Humanoid robot Valkyrie arrives at Edinburgh University
A humanoid robot that could help build and maintain a habitat for humans on Mars has arrived in Scotland.
The 5ft 11in tall machine is being developed in a collaboration between Nasa and the University of Edinburgh.
Named Valkyrie, it can currently walk on two legs and perform basic movements but the team want to give it more sophisticated skills.
NASA plans to send Valkyrie to Mars ahead of the first manned missions to the Red Planet, expected in the 2030s.
The robot, which weighs nearly 20st (125kg), is one of only three prototypes in the world and the only one in Europe.
University scientists will seek to improve the robot's handling and walking capabilities, and use Valkyrie's sophisticated on-board sensors to help it make sense of its environment, and improve its manoeuvrability.
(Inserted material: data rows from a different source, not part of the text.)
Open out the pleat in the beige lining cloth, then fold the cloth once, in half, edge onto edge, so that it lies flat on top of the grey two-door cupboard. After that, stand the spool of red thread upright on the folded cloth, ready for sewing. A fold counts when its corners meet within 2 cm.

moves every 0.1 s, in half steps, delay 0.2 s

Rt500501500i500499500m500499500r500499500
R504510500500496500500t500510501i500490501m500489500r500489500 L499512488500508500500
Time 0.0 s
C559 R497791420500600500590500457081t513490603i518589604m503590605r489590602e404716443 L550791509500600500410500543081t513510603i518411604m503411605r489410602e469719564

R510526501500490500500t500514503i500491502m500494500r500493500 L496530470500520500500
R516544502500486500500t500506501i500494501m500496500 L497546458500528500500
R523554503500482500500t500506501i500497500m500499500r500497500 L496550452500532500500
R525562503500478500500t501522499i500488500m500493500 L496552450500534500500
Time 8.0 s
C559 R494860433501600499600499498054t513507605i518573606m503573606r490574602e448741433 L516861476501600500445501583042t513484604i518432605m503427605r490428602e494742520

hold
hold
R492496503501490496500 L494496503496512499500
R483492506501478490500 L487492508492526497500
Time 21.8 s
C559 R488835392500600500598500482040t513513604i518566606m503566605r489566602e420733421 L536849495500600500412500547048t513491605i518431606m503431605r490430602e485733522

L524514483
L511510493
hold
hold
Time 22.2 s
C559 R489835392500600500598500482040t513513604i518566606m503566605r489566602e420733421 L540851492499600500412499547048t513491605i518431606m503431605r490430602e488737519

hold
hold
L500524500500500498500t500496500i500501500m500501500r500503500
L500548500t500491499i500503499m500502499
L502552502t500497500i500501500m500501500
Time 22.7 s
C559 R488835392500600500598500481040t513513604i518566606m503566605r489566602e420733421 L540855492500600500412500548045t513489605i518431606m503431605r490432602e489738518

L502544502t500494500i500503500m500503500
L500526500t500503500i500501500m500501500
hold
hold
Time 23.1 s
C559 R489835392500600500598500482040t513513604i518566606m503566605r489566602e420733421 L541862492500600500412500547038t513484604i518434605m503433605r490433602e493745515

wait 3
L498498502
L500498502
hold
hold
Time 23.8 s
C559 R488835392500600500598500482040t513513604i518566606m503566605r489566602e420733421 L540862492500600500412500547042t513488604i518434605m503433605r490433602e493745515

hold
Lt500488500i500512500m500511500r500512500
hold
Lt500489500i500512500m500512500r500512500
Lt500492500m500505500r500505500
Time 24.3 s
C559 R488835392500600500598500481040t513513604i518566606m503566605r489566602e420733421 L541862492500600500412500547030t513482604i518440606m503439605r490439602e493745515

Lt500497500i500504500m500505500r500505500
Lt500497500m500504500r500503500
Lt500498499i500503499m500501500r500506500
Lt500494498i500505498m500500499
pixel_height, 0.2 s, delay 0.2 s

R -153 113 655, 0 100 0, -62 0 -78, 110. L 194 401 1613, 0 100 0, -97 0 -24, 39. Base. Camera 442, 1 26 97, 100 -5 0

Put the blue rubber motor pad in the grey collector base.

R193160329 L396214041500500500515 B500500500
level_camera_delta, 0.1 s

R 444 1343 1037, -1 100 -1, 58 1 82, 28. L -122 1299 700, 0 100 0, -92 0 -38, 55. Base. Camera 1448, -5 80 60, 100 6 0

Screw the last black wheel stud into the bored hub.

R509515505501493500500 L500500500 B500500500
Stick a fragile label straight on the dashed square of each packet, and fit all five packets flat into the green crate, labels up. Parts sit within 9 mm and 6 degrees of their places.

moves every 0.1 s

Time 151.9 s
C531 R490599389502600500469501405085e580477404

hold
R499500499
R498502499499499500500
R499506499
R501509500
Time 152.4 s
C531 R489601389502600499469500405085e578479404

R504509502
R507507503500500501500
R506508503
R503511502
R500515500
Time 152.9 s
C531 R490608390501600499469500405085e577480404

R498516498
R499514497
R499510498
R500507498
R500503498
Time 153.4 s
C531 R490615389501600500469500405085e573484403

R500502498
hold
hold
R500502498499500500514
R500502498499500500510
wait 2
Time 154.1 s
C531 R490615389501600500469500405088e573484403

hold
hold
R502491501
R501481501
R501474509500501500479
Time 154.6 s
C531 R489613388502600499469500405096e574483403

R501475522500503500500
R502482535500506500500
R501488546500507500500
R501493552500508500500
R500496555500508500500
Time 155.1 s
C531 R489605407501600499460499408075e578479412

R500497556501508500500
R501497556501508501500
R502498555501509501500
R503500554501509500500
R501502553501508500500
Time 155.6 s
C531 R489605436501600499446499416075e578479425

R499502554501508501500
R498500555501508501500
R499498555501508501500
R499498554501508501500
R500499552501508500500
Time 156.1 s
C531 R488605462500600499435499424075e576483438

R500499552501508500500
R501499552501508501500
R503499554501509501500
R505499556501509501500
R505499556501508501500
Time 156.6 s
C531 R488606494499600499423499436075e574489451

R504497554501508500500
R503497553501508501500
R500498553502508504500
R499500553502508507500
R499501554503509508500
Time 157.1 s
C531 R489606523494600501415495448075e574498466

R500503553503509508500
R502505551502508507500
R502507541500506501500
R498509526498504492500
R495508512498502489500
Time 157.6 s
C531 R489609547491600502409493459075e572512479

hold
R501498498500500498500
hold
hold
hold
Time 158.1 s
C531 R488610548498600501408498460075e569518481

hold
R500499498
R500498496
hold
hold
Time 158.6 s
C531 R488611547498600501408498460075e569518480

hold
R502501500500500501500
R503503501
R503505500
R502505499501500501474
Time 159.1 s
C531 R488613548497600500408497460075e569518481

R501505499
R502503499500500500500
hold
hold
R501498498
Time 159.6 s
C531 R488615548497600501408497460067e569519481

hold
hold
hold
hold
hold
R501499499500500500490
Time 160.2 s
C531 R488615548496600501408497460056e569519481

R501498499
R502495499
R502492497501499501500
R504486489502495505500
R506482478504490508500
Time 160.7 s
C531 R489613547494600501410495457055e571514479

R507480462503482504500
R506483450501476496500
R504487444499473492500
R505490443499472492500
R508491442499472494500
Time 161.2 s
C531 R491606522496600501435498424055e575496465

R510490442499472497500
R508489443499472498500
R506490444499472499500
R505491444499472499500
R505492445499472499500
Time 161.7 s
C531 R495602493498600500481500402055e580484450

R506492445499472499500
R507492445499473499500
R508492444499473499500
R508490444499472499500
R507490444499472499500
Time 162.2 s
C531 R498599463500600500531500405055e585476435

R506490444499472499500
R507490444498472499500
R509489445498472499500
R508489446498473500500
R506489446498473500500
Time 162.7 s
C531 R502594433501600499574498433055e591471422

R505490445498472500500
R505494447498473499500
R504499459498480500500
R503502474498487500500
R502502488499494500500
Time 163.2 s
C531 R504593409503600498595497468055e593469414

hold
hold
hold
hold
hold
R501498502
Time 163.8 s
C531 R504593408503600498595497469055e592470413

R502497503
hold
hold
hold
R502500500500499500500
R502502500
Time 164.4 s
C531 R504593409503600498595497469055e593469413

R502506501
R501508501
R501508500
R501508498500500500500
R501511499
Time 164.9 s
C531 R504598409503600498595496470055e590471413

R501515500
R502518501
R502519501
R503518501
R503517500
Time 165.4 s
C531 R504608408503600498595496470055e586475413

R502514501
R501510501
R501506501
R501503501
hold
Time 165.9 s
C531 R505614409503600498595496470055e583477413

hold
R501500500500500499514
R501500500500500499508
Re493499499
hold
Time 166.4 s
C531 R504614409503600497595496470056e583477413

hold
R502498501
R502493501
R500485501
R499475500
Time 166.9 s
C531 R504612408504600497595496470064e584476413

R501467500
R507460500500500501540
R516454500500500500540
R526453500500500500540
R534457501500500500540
Researchers will also aim to further develop the robot's ability to interact closely and safely with humans and other machines.
Prof Sethu Vijayakumar, of the university's School of Informatics and director of the Edinburgh Centre for Robotics, said: "Valkyrie is a huge scientific undertaking.
"We are looking forward to tackling the many technical challenges involved in developing a large-scale humanoid robot, and pushing the state of the art in humanoid robotics."
Valkyrie's human-like shape is designed to enable it to work alongside people, or carry out high-risk tasks in place of people.
Named after a Norse spirit, the hope is that it could travel to Mars, many years before humans, to carry out preparatory tasks and maintain equipment there.